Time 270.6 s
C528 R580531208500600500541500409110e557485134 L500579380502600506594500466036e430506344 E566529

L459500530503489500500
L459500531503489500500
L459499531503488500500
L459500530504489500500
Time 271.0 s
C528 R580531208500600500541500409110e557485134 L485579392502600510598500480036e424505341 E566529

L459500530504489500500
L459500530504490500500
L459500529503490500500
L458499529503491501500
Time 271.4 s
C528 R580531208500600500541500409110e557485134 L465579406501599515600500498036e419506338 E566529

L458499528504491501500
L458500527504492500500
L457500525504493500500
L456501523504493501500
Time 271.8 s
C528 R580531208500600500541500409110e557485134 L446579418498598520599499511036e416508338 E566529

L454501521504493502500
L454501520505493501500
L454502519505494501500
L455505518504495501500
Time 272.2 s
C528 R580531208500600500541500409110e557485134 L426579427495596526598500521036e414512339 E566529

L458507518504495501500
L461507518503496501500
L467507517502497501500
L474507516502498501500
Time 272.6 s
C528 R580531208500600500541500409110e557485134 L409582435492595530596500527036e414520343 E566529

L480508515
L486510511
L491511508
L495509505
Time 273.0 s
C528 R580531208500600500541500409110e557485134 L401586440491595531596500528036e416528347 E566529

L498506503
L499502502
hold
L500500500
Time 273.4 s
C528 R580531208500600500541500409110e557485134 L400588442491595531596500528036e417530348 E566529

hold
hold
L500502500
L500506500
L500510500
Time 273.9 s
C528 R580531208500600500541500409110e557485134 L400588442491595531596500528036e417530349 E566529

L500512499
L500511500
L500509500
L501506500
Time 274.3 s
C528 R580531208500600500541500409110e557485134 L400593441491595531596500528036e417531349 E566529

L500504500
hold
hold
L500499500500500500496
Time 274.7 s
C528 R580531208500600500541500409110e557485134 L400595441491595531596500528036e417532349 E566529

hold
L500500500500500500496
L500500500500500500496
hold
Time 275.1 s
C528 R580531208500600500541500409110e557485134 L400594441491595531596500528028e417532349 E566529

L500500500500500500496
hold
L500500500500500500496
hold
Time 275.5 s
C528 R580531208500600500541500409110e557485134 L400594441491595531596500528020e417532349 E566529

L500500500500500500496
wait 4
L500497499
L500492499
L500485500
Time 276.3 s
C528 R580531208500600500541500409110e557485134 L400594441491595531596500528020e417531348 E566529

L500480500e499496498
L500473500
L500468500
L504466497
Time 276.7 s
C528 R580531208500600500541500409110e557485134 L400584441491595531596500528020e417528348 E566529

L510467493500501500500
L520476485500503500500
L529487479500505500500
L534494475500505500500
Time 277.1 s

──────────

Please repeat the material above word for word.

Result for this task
Time 270.6 s
C528 R580531208500600500541500409110e557485134 L500579380502600506594500466036e430506344 E566529

L459500530503489500500
L459500531503489500500
L459499531503488500500
L459500530504489500500
Time 271.0 s
C528 R580531208500600500541500409110e557485134 L485579392502600510598500480036e424505341 E566529

L459500530504489500500
L459500530504490500500
L459500529503490500500
L458499529503491501500
Time 271.4 s
C528 R580531208500600500541500409110e557485134 L465579406501599515600500498036e419506338 E566529

L458499528504491501500
L458500527504492500500
L457500525504493500500
L456501523504493501500
Time 271.8 s
C528 R580531208500600500541500409110e557485134 L446579418498598520599499511036e416508338 E566529

L454501521504493502500
L454501520505493501500
L454502519505494501500
L455505518504495501500
Time 272.2 s
C528 R580531208500600500541500409110e557485134 L426579427495596526598500521036e414512339 E566529

L458507518504495501500
L461507518503496501500
L467507517502497501500
L474507516502498501500
Time 272.6 s
C528 R580531208500600500541500409110e557485134 L409582435492595530596500527036e414520343 E566529

L480508515
L486510511
L491511508
L495509505
Time 273.0 s
C528 R580531208500600500541500409110e557485134 L401586440491595531596500528036e416528347 E566529

L498506503
L499502502
hold
L500500500
Time 273.4 s
C528 R580531208500600500541500409110e557485134 L400588442491595531596500528036e417530348 E566529

hold
hold
L500502500
L500506500
L500510500
Time 273.9 s
C528 R580531208500600500541500409110e557485134 L400588442491595531596500528036e417530349 E566529

L500512499
L500511500
L500509500
L501506500
Time 274.3 s
C528 R580531208500600500541500409110e557485134 L400593441491595531596500528036e417531349 E566529

L500504500
hold
hold
L500499500500500500496
Time 274.7 s
C528 R580531208500600500541500409110e557485134 L400595441491595531596500528036e417532349 E566529

hold
L500500500500500500496
L500500500500500500496
hold
Time 275.1 s
C528 R580531208500600500541500409110e557485134 L400594441491595531596500528028e417532349 E566529

L500500500500500500496
hold
L500500500500500500496
hold
Time 275.5 s
C528 R580531208500600500541500409110e557485134 L400594441491595531596500528020e417532349 E566529

L500500500500500500496
wait 4
L500497499
L500492499
L500485500
Time 276.3 s
C528 R580531208500600500541500409110e557485134 L400594441491595531596500528020e417531348 E566529

L500480500e499496498
L500473500
L500468500
L504466497
Time 276.7 s
C528 R580531208500600500541500409110e557485134 L400584441491595531596500528020e417528348 E566529

L510467493500501500500
L520476485500503500500
L529487479500505500500
L534494475500505500500
Time 277.1 s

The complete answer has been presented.